November 25th

He dragged the whetstone along his blade, the slow rasp sounding unnaturally loud in the aftermath of the battle. Most of the nearby soldiers he judged to be but recently conscripted; they stood or sat quietly and barely moved at all. Shock. He had seen it before. He had experienced it himself, the first time he went to war. He’d set out in mis-matched armour and carrying a halberd he barely knew how to use, full of enthusiasm and determination. The noise and sights of that first battle had wrung that from him, leaving him with the same hollow, unthinking stare these men wore. From their age, he could tell they were the Duke of Coran’s men; it had been a long time since war had reached that far east, and so these men had made it past several decades without witnessing the horrors of the morning gone.

If he recalled the battle order correctly, that put him just a short way from where he was headed. He rose to his feet and sheathed his blade, wincing at the twin spikes of pain that drove through his knees. He wasn’t sure how many years still stretched ahead of him, but there were undoubtedly fewer than lay behind him. Still, by his reckoning it should only take a few more jobs before he could hang up his swordbelt for good.

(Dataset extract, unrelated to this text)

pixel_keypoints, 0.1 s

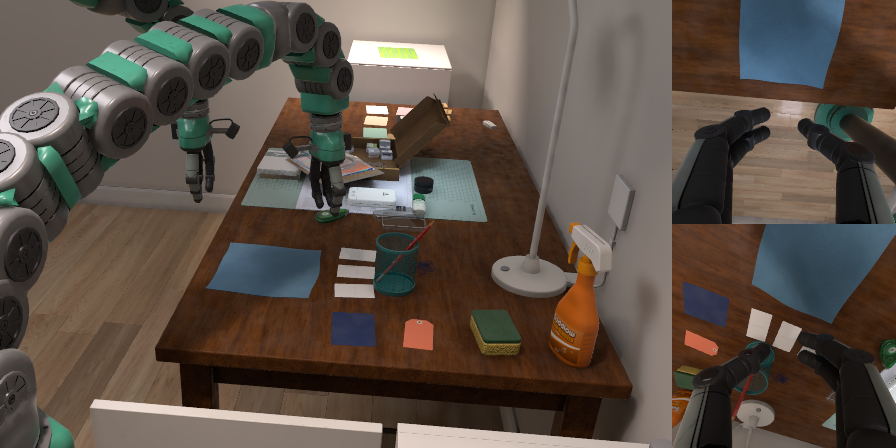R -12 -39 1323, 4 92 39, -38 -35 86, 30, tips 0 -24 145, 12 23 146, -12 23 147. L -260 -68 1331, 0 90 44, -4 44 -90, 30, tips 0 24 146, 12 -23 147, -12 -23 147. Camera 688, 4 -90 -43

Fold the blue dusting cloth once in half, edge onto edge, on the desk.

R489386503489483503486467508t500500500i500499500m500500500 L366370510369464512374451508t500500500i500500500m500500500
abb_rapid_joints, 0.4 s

He headed east, unsurprised by the orderliness of picket lines and encampments he passed. The general in charge of this force was a superior tactician to his employer. Were it otherwise his services wouldn’t be needed. The knapsack he carried thumped gently against his back. The straps had come loose in the furor of battle. Not a concern, this close to his goal. Now came the tricky part of his mission. He uncinched his swordbelt and wrapped it round the blade, then bent beside a cart and wedged it up beneath the bed. Willingly disarming in the middle of the enemy’s camp wasn’t the typical behaviour one might expect from an assassin, but murder wasn’t on his agenda today. It took very little time to locate the baggage train, wagons and carts of supplies strewn throughout the small woods. His age worked in his favour here, just a grizzled old man no longer fit for battle, consigned to the baggage train.

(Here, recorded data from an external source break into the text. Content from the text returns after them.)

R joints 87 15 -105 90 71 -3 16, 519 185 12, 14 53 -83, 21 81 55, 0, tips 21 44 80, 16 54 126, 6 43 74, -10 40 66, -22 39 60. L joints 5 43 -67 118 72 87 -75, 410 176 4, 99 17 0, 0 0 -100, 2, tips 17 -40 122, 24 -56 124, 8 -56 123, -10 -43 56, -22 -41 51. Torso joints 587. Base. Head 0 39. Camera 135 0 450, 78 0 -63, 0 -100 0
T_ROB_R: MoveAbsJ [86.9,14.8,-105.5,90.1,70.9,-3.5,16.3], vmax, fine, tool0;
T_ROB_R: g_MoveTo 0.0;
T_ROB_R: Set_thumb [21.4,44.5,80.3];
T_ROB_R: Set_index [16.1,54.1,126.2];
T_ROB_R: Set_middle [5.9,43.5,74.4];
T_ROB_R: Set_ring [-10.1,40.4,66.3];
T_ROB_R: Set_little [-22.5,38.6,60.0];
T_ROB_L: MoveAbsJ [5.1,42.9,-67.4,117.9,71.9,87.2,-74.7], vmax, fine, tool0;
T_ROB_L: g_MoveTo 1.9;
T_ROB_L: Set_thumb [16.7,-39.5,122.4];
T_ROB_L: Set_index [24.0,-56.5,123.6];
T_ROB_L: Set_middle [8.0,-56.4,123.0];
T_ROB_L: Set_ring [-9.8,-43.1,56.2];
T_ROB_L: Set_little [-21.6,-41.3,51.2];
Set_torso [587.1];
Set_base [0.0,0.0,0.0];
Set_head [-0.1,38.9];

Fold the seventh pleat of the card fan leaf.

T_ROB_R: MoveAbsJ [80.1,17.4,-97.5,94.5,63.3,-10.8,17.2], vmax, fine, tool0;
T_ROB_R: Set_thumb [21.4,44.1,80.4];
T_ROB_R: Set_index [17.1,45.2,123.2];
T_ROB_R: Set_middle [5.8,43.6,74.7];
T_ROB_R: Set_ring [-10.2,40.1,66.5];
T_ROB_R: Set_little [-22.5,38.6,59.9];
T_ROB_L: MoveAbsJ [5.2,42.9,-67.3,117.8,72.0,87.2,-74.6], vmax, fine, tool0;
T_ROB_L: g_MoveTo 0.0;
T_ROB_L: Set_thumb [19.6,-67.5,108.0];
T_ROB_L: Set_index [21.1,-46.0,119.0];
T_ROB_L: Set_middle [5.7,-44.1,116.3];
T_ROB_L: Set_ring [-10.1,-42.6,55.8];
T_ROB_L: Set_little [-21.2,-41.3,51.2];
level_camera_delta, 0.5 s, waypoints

He whistled quietly as he started to work through the the carts, rummaging through crates and baskets. His search yielded results, and with half a dozen small wooden bowls and a jug of vinegar added to his pack, he moved on.

This enemy general didn’t have his tent set up separately from his troops. By appearing to be down amongst his men, one of them, he garnered more respect. Even the assassin’s employer’s troops spoke with begrudging respect of the man. This made the assassin’s job easier to get in close. He moved through the camp, weaving through tents and getting the lay of the land fixed in his mind. He couldn’t help smirking cynically; the general might want to appear to be “one of the common folk” but his tent was fully five times the size of a common soldier and there were guards discreetly posted around it. They certainly looked like normal soldiers, but they had better quality equipment than a normal footsoldier and their stance and glade betrayed their purpose.

The assassin moved into a seemingly random tent and pulled back the tarp on the ground. He dug a small hole and laid one of the bowls in it, then filled it halfway with vinegar. And then from his backpack he pulled a small sack. Inside were seven azure crystals the size of his fist. He placed one in the bowl, where it began to glow. He pushed the tarp back, satisfied that the glow was concealed. Five times more, five more bowls and crystals placed. The light was failing; working his way around the sentries was time consuming and weary, bloodied soldiers were returning, crawling into their bedrolls. With every passing moment, discovery became a real danger. He pulled back the final tentflap and bit back a curse. The bedroll was occupied, a soldier snoring softly. He moved quietly, gently, until he was crouched over the snoring man. He lunged, hands wrapping about his victim’s throat and throwing all his weight into it, crushing and silencing the man with a calm brutality. It took mere seconds until the gargled last breath escaped. He continued with his purpose, preparing the final bowl. Task complete, all that was left was for him to retrieve his sword and leave. Rather than beat a retreat immediately, once he reclaimed his sword he clambered atop a cart. From his elevated perch he had a clear view of the general’s tent, and waited, curious to see what would happen.

As dawn broke, horns sounded to rouse the troops and signal preparations for the day’s battle. From seven points spread throughout the camp, columns of azure light shot up to the sky. A glow spread between them, bathing the general’s tent in blue light.

The assassin squinted against the glow, and was perhaps one of the few people to see the general’s tent and a dozen close to it blink out of existence.

From far across the battlefield there was a brief, blinking blue light. Given the hue and cry being raised, the assassin doubted anybody else had noticed. The mage’s rigual had worked. Granted, only the general should have been teleported away but if his employer’s troops couldn’t handle a dozen disoriented men, then this war had been even more one-sided than it at first appeared.

Content his job had been done, the assassin climbed down and started to make his way out of the camp. It was possible this conflict was done, now the master tactician had been captured. It didn’t matter of course. There was always another war brewing among these small countries, another payday round the corner.